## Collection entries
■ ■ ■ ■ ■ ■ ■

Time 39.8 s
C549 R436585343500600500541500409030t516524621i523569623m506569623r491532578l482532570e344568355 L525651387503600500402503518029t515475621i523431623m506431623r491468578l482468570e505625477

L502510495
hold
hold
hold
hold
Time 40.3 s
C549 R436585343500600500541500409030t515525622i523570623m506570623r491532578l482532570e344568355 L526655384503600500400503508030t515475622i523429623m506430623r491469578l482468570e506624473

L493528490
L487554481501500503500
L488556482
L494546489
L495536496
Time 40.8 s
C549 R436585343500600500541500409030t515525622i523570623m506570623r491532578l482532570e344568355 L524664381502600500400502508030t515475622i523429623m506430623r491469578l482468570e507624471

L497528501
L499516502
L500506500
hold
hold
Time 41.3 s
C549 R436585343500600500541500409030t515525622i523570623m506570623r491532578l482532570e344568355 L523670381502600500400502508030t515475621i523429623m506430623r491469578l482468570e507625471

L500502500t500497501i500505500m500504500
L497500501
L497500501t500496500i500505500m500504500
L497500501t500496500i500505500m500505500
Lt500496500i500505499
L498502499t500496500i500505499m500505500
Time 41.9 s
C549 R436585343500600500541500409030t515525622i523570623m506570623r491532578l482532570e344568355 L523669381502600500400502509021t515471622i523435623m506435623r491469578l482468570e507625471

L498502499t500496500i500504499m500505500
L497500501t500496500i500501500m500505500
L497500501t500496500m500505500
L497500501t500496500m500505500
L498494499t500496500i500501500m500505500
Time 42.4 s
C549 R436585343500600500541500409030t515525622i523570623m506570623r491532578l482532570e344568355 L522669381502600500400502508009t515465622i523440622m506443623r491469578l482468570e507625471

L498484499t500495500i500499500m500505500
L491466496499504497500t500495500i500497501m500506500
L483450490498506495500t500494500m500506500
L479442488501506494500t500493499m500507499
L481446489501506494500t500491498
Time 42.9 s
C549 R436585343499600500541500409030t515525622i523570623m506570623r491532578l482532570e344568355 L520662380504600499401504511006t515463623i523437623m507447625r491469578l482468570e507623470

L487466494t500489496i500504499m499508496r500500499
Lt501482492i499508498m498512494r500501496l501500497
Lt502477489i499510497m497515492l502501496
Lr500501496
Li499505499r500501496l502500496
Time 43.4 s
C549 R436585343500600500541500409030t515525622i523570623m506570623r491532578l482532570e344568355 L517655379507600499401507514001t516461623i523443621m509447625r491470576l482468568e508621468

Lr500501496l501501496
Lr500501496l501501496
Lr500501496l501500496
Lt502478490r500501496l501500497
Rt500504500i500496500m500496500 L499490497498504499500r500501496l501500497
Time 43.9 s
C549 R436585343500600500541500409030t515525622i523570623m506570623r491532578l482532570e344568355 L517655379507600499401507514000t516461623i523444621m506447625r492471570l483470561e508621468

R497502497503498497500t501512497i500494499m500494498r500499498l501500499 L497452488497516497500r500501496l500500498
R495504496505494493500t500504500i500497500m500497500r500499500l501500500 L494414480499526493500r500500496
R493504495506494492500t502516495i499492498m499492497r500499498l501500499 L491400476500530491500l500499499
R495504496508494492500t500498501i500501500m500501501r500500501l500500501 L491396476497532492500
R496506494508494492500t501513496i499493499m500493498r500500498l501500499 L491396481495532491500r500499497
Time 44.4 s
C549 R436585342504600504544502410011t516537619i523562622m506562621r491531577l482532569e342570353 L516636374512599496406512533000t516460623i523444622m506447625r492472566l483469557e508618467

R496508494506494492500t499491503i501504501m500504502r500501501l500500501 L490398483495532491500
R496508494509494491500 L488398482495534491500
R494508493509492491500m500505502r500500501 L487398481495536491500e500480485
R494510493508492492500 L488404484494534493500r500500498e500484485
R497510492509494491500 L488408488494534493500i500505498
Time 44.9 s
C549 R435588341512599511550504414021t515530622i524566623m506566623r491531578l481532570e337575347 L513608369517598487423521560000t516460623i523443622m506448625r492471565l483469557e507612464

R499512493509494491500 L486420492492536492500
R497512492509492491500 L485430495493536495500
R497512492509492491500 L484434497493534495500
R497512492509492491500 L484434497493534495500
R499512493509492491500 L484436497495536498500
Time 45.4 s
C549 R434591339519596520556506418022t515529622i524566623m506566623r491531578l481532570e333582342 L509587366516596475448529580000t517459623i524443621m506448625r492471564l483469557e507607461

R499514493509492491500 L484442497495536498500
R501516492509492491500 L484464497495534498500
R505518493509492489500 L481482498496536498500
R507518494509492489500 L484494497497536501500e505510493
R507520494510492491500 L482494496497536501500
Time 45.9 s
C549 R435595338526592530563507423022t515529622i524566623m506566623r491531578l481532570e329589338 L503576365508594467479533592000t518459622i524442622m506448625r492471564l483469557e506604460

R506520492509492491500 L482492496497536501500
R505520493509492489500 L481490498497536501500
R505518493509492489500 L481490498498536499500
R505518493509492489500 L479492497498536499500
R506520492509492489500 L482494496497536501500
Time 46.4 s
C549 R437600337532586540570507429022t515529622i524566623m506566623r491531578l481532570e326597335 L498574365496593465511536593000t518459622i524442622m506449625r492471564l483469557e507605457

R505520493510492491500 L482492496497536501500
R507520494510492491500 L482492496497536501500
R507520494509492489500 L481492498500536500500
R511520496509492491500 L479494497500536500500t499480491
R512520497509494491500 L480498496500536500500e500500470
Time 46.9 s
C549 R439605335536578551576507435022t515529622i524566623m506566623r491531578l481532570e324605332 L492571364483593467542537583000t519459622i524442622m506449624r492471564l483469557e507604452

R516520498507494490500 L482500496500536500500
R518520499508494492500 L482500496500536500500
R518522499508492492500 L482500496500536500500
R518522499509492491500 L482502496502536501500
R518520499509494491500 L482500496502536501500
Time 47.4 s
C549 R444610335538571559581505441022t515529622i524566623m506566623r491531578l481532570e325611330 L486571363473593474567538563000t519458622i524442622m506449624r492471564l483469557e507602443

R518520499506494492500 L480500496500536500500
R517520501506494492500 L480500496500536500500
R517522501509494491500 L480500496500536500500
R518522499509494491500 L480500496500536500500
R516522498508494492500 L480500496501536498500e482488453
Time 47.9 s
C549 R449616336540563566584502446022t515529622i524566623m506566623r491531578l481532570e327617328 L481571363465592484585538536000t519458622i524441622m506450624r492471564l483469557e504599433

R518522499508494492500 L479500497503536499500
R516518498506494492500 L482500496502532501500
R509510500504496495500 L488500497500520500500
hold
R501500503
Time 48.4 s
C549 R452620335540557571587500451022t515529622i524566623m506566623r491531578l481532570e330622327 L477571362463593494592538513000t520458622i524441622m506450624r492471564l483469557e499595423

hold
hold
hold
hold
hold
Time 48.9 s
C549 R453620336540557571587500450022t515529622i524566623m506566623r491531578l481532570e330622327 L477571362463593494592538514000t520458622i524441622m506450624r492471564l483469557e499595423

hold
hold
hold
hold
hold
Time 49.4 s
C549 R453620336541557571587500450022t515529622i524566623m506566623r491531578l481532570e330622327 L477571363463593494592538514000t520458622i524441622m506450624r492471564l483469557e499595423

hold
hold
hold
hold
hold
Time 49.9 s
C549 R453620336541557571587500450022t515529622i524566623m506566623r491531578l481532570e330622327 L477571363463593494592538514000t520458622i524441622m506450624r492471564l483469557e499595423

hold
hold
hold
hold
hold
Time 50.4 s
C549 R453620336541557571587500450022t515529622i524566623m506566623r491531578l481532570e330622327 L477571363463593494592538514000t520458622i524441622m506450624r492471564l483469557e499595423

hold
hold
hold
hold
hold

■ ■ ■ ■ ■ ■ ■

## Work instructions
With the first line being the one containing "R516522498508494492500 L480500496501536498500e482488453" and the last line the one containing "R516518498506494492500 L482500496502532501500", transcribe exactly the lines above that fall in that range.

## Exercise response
R516522498508494492500 L480500496501536498500e482488453
Time 47.9 s
C549 R449616336540563566584502446022t515529622i524566623m506566623r491531578l481532570e327617328 L481571363465592484585538536000t519458622i524441622m506450624r492471564l483469557e504599433

R518522499508494492500 L479500497503536499500
R516518498506494492500 L482500496502532501500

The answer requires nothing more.